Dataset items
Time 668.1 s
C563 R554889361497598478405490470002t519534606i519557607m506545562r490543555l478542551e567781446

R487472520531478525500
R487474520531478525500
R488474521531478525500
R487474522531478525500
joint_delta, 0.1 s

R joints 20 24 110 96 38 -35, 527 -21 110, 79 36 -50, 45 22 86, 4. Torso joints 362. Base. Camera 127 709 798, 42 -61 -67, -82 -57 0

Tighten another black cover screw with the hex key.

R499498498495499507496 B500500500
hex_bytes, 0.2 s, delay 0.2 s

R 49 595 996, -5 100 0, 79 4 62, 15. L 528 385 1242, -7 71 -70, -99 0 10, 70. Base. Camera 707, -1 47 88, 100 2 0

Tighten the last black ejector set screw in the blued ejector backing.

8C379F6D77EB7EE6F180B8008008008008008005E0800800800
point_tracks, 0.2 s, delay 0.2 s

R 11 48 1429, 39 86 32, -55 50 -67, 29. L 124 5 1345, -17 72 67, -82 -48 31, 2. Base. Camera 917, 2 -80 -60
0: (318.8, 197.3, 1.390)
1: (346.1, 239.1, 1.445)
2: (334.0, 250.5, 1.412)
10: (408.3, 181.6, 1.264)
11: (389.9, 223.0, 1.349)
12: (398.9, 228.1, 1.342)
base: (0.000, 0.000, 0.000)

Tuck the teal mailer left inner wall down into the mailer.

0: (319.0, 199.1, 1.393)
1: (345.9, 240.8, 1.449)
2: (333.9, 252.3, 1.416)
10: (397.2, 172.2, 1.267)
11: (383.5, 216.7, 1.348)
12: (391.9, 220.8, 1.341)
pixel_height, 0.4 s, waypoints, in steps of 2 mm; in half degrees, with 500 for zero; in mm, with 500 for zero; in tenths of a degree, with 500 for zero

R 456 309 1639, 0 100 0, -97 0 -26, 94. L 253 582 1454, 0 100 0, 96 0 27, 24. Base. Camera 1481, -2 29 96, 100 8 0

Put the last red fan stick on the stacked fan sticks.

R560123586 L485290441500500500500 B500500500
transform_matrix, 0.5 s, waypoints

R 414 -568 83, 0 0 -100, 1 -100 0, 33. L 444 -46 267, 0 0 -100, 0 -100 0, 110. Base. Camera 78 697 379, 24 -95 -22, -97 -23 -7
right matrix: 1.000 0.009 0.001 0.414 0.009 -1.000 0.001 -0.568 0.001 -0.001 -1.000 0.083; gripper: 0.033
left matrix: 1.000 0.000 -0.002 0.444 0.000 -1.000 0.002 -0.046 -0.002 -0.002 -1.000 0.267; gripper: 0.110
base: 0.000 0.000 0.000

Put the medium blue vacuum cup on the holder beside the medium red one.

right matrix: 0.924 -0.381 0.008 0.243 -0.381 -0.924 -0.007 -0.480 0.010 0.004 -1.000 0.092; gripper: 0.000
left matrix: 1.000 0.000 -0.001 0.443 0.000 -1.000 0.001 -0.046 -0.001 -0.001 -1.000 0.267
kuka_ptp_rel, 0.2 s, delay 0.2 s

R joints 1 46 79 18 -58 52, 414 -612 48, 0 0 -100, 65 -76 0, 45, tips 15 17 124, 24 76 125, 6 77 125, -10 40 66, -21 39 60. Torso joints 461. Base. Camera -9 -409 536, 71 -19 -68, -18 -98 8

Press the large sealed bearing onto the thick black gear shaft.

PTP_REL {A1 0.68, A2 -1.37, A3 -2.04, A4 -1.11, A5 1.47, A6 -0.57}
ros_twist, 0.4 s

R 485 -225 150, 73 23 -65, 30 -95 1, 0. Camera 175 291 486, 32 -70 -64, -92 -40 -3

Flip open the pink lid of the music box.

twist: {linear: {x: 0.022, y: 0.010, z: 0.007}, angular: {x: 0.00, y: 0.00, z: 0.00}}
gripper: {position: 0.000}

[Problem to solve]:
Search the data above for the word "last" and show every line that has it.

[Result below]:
Tighten the last black ejector set screw in the blued ejector backing.
Put the last red fan stick on the stacked fan sticks.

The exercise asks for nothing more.